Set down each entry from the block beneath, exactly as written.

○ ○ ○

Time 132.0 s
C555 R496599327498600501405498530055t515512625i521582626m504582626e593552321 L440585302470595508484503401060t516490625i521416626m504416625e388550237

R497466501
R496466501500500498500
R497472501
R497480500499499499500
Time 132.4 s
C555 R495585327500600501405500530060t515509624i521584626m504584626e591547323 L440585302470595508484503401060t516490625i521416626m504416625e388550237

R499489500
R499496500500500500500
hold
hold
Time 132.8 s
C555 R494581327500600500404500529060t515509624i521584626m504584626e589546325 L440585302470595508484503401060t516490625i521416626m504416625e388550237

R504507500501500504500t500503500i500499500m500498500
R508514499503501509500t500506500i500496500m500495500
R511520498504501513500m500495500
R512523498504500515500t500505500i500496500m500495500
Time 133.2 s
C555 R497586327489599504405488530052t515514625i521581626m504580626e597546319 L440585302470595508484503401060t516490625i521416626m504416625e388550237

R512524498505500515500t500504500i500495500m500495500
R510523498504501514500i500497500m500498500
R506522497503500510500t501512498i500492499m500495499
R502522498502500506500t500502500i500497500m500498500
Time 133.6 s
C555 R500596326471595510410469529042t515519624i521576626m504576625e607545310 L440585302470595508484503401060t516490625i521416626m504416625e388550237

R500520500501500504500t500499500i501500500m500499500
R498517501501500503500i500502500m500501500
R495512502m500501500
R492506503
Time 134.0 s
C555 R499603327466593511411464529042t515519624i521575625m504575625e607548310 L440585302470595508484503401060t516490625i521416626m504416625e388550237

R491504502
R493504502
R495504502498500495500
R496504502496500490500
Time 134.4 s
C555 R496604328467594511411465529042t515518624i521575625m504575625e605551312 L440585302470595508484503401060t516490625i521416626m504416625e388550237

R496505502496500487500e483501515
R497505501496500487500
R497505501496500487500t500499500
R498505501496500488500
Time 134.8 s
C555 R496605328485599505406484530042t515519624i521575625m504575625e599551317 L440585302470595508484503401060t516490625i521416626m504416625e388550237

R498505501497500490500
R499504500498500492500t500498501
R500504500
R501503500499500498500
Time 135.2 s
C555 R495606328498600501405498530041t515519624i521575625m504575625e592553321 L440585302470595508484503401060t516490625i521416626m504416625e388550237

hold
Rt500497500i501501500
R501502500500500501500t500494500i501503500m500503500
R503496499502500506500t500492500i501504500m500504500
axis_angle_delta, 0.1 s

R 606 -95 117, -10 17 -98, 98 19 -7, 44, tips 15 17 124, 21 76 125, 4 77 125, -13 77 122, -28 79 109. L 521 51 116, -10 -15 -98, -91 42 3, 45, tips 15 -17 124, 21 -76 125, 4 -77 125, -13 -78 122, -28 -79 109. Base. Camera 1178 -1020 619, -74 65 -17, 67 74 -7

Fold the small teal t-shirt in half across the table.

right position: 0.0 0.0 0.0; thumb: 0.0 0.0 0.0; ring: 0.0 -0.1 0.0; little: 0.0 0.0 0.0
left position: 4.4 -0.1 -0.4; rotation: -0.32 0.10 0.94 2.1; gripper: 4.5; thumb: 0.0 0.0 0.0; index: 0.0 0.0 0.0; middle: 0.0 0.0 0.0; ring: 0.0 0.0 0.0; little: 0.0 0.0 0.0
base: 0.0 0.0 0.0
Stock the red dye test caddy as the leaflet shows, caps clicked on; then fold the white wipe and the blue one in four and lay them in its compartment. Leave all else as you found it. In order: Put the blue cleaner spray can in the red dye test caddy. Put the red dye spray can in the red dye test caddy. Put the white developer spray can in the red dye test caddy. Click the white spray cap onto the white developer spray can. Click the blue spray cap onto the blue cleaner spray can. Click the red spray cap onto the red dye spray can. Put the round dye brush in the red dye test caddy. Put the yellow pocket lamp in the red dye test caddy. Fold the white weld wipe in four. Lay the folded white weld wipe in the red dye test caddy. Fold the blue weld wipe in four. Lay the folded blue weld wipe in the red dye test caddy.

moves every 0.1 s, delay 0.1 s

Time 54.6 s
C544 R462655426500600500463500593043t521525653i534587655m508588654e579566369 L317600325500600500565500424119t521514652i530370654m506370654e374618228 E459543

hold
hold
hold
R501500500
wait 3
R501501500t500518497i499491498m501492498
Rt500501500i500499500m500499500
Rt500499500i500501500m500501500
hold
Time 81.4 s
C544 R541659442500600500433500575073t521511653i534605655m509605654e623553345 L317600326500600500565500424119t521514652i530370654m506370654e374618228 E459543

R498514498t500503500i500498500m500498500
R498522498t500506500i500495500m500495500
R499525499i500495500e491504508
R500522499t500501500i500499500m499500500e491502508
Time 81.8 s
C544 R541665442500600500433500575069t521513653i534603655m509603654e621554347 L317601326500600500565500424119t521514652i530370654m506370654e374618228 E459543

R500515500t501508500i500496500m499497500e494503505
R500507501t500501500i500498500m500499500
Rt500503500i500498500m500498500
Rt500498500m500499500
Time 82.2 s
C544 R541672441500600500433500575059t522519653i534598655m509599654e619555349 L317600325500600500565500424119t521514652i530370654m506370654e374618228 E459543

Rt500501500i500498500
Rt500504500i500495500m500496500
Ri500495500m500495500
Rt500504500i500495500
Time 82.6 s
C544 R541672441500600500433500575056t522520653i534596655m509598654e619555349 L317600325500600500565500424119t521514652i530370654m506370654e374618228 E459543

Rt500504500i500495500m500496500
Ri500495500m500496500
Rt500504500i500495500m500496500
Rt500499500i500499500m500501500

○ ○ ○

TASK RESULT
Time 132.0 s
C555 R496599327498600501405498530055t515512625i521582626m504582626e593552321 L440585302470595508484503401060t516490625i521416626m504416625e388550237

R497466501
R496466501500500498500
R497472501
R497480500499499499500
Time 132.4 s
C555 R495585327500600501405500530060t515509624i521584626m504584626e591547323 L440585302470595508484503401060t516490625i521416626m504416625e388550237

R499489500
R499496500500500500500
hold
hold
Time 132.8 s
C555 R494581327500600500404500529060t515509624i521584626m504584626e589546325 L440585302470595508484503401060t516490625i521416626m504416625e388550237

R504507500501500504500t500503500i500499500m500498500
R508514499503501509500t500506500i500496500m500495500
R511520498504501513500m500495500
R512523498504500515500t500505500i500496500m500495500
Time 133.2 s
C555 R497586327489599504405488530052t515514625i521581626m504580626e597546319 L440585302470595508484503401060t516490625i521416626m504416625e388550237

R512524498505500515500t500504500i500495500m500495500
R510523498504501514500i500497500m500498500
R506522497503500510500t501512498i500492499m500495499
R502522498502500506500t500502500i500497500m500498500
Time 133.6 s
C555 R500596326471595510410469529042t515519624i521576626m504576625e607545310 L440585302470595508484503401060t516490625i521416626m504416625e388550237

R500520500501500504500t500499500i501500500m500499500
R498517501501500503500i500502500m500501500
R495512502m500501500
R492506503
Time 134.0 s
C555 R499603327466593511411464529042t515519624i521575625m504575625e607548310 L440585302470595508484503401060t516490625i521416626m504416625e388550237

R491504502
R493504502
R495504502498500495500
R496504502496500490500
Time 134.4 s
C555 R496604328467594511411465529042t515518624i521575625m504575625e605551312 L440585302470595508484503401060t516490625i521416626m504416625e388550237

R496505502496500487500e483501515
R497505501496500487500
R497505501496500487500t500499500
R498505501496500488500
Time 134.8 s
C555 R496605328485599505406484530042t515519624i521575625m504575625e599551317 L440585302470595508484503401060t516490625i521416626m504416625e388550237

R498505501497500490500
R499504500498500492500t500498501
R500504500
R501503500499500498500
Time 135.2 s
C555 R495606328498600501405498530041t515519624i521575625m504575625e592553321 L440585302470595508484503401060t516490625i521416626m504416625e388550237

hold
Rt500497500i501501500
R501502500500500501500t500494500i501503500m500503500
R503496499502500506500t500492500i501504500m500504500
axis_angle_delta, 0.1 s

R 606 -95 117, -10 17 -98, 98 19 -7, 44, tips 15 17 124, 21 76 125, 4 77 125, -13 77 122, -28 79 109. L 521 51 116, -10 -15 -98, -91 42 3, 45, tips 15 -17 124, 21 -76 125, 4 -77 125, -13 -78 122, -28 -79 109. Base. Camera 1178 -1020 619, -74 65 -17, 67 74 -7

Fold the small teal t-shirt in half across the table.

right position: 0.0 0.0 0.0; thumb: 0.0 0.0 0.0; ring: 0.0 -0.1 0.0; little: 0.0 0.0 0.0
left position: 4.4 -0.1 -0.4; rotation: -0.32 0.10 0.94 2.1; gripper: 4.5; thumb: 0.0 0.0 0.0; index: 0.0 0.0 0.0; middle: 0.0 0.0 0.0; ring: 0.0 0.0 0.0; little: 0.0 0.0 0.0
base: 0.0 0.0 0.0
Stock the red dye test caddy as the leaflet shows, caps clicked on; then fold the white wipe and the blue one in four and lay them in its compartment. Leave all else as you found it. In order: Put the blue cleaner spray can in the red dye test caddy. Put the red dye spray can in the red dye test caddy. Put the white developer spray can in the red dye test caddy. Click the white spray cap onto the white developer spray can. Click the blue spray cap onto the blue cleaner spray can. Click the red spray cap onto the red dye spray can. Put the round dye brush in the red dye test caddy. Put the yellow pocket lamp in the red dye test caddy. Fold the white weld wipe in four. Lay the folded white weld wipe in the red dye test caddy. Fold the blue weld wipe in four. Lay the folded blue weld wipe in the red dye test caddy.

moves every 0.1 s, delay 0.1 s

Time 54.6 s
C544 R462655426500600500463500593043t521525653i534587655m508588654e579566369 L317600325500600500565500424119t521514652i530370654m506370654e374618228 E459543

hold
hold
hold
R501500500
wait 3
R501501500t500518497i499491498m501492498
Rt500501500i500499500m500499500
Rt500499500i500501500m500501500
hold
Time 81.4 s
C544 R541659442500600500433500575073t521511653i534605655m509605654e623553345 L317600326500600500565500424119t521514652i530370654m506370654e374618228 E459543

R498514498t500503500i500498500m500498500
R498522498t500506500i500495500m500495500
R499525499i500495500e491504508
R500522499t500501500i500499500m499500500e491502508
Time 81.8 s
C544 R541665442500600500433500575069t521513653i534603655m509603654e621554347 L317601326500600500565500424119t521514652i530370654m506370654e374618228 E459543

R500515500t501508500i500496500m499497500e494503505
R500507501t500501500i500498500m500499500
Rt500503500i500498500m500498500
Rt500498500m500499500
Time 82.2 s
C544 R541672441500600500433500575059t522519653i534598655m509599654e619555349 L317600325500600500565500424119t521514652i530370654m506370654e374618228 E459543

Rt500501500i500498500
Rt500504500i500495500m500496500
Ri500495500m500495500
Rt500504500i500495500
Time 82.6 s
C544 R541672441500600500433500575056t522520653i534596655m509598654e619555349 L317600325500600500565500424119t521514652i530370654m506370654e374618228 E459543

Rt500504500i500495500m500496500
Ri500495500m500496500
Rt500504500i500495500m500496500
Rt500499500i500499500m500501500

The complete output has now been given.